The AR algorithm is ready to be applied to DMD recordings during clinical trials. The goal is to compute relevant clinical outcomes based on detected stairs strides and running strides. Inspired by the four-stairs test in hospital, one could compute the duration of climbing four stairs. Not being biased by the objectives of the controlled environment for a given study, statistics over a long period would be more representative in a home environment than classical hospital tests. Moreover, doctors have the intuition that the number of running strides would be interesting to study. The ability to run would indeed be the first noticeable physical capacity to be lost for DMD patients.
6. Conclusions
This paper introduced a robust stride detector algorithm from inertial sensors worn at the ankle that enables trajectory computation and activity recognition. Our approach is divided into four main stages with two machine learning predictions (see
Figure 14).
The first step of our algorithm consists of a procedure that removes gravity from the linear acceleration. It allows the computation of a pseudo-speed in a terrestrial reference frame that finally provides a family of candidate intervals that may correspond to strides. Some of these are real strides, while others come from recorded movements that are not strides and we want to exclude these. We use a gradient boosting tree algorithm to choose the intervals that we consider as real strides. The stride detection given by the GBT classifier showed 100% stride detection success for more than 5600 walking strides and about 98% detection success for more than 2000 atypical strides such as small steps and side steps. From the stride detection, trajectory reconstruction is computed with an inspired ZUPT technique (ankle speed estimation by a lever arm model). It achieved around 3-cm absolute mean error for the walking stride length and about 5 cm for atypical strides.

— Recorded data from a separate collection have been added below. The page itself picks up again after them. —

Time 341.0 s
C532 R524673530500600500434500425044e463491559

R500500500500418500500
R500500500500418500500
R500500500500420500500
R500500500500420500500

Moreover, our algorithm aims to be applied for daily recordings during clinical trials. Outcomes based on stride trajectory are computed to evaluate the physical conditions of patients suffering from movement disorders. As a result, too many false positive for stride detection would distort the medical findings. Our stride detector showed its robustness by presenting no error for several critical daily situations such as bicycling, sitting in a car or on a chair, and walking with the device in a backpack or pocket. We use the computed stride trajectory to recognize the activity with a machine learning approach which was robust to the gait variety. It performed well for adult recordings (more than 99% success) and also DMD patient recordings (more than 97% success), which is a challenging task. This original approach allows classification of the detected strides into five main labelled activities: “atypical stride”, “walking”, “climbing stairs”, “descending stairs”, and “running”. We believe that our methodology is ready to be applied to home recordings over long periods to compute clinical outcomes related to hospital tests (four stairs, 10-m run) in clinical trials.